The technology is notable in generating realistic images of landscapes and people’s faces, but it still has its limitations. Images of hands and fingers have proven to be a challenge for several big AI image generators such as Dall-E and Midjourney. Even though it has been trained on images of hands and fingers, no one has explicitly told the model that human fingers are not meant to bend backwards. Yes, AI has been trained on millions of images of hands, but it has seen hands in millions of different variations, from different views and positions as well. So after learning from all these data points, when it’s asked to generate a hand it may choose to return an output that is not very handy!

At the moment, we need to be very specific with the prompts we provide for generative AI models to return accurate images. Some developers are considering training AI with a very specific data set of hands, or even manually coding in the constraints of human hands into the algorithms. There are other limitations to generative AI, one of them being the data that backs its learning is the internet, and we all know what a circus the internet is. Nevertheless, such limitations are not permanent as we have some of the sharpest minds working on these challenges. Besides, these challenges are far outweighed by the value the technology adds.

And, as AI continues to learn through feedback loops and reinforcement learning, its use cases and advantages will expand as well.

Uses and Benefits of Generative AI Models

The biggest appeal there is to generative AI is that it can help automate repetitive content work, freeing up time to focus efforts and attention on more highly regarded tasks. Other uses span over many different industries, from chatbots in customer service and designing new products, to writing scripts for movies and helping in pharmaceutical drug development.

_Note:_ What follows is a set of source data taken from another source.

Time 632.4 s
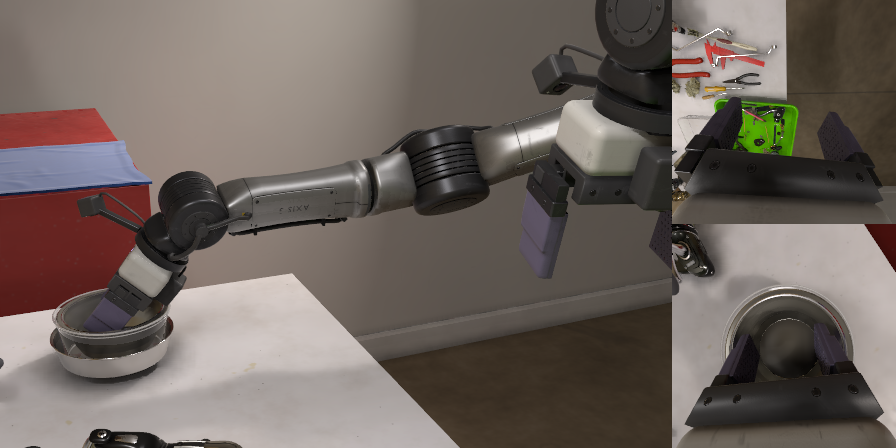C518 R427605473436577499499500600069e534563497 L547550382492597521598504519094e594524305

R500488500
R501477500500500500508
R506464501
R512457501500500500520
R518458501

Generative AI enables the creation of new content, augments limited datasets, solves complex problems, personalized experiences, aids in prototyping and simulation, and assists in artistic expression and design. It fosters creativity, improves recommendation systems, optimizes solutions, and accelerates innovation across various domains.

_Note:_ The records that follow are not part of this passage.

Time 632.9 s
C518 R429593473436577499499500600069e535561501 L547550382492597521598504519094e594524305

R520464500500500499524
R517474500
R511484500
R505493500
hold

Generative AI - The Future Outlook

Currently, generative AI sparks a lot of debate. It has had notable success in the creative and coding industries, but people still fear it may take over their jobs. It has helped organizations streamline processes and optimize operations, but there is still apprehension on data privacy issues. As we move ahead with generative AI, we must take into account areas where there is friction and address them appropriately.

Research has suggested that AI will not take jobs away, rather evolve current ones and create new opportunities too. AI service providers will see a need for creating ethical generative AI models that have increased focus on data control and security. Mistral AI is on a mission to show it can be done, by announcing the development of generative AI that meets the EU government standards and market concerns.

Improving the generative AI models in such ways will get more people to trust the technology and have it become a more practical part of their lives. Generative AI represents an exciting frontier in the field of AI, enabling machines to create content that was once exclusive to human effort.